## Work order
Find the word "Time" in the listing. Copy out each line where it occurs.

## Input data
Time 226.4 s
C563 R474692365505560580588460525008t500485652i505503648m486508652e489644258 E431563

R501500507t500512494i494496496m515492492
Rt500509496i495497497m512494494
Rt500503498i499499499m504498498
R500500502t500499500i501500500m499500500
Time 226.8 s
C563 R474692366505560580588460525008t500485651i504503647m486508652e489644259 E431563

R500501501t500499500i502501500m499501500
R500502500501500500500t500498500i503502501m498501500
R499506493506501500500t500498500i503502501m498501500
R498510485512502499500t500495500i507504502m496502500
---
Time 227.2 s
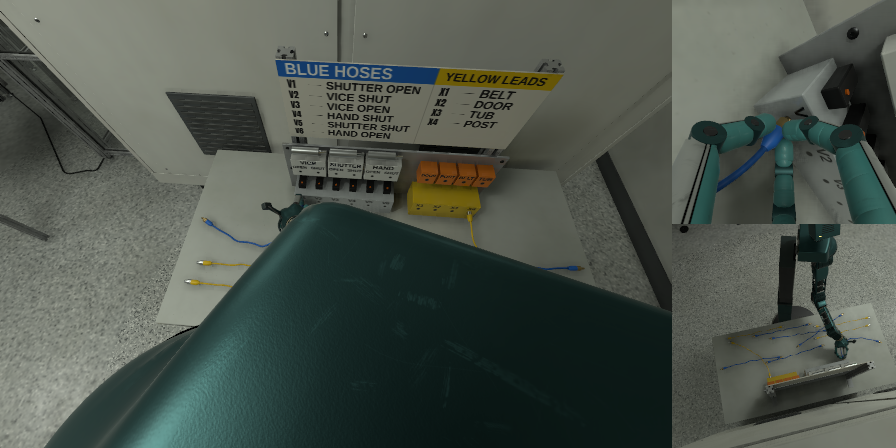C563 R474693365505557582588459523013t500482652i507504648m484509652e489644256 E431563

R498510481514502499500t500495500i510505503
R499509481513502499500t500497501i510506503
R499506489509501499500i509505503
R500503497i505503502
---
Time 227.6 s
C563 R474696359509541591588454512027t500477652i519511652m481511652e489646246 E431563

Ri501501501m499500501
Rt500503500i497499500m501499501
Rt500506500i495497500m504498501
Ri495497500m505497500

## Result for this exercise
Time 226.4 s
Time 226.8 s
Time 227.2 s
Time 227.6 s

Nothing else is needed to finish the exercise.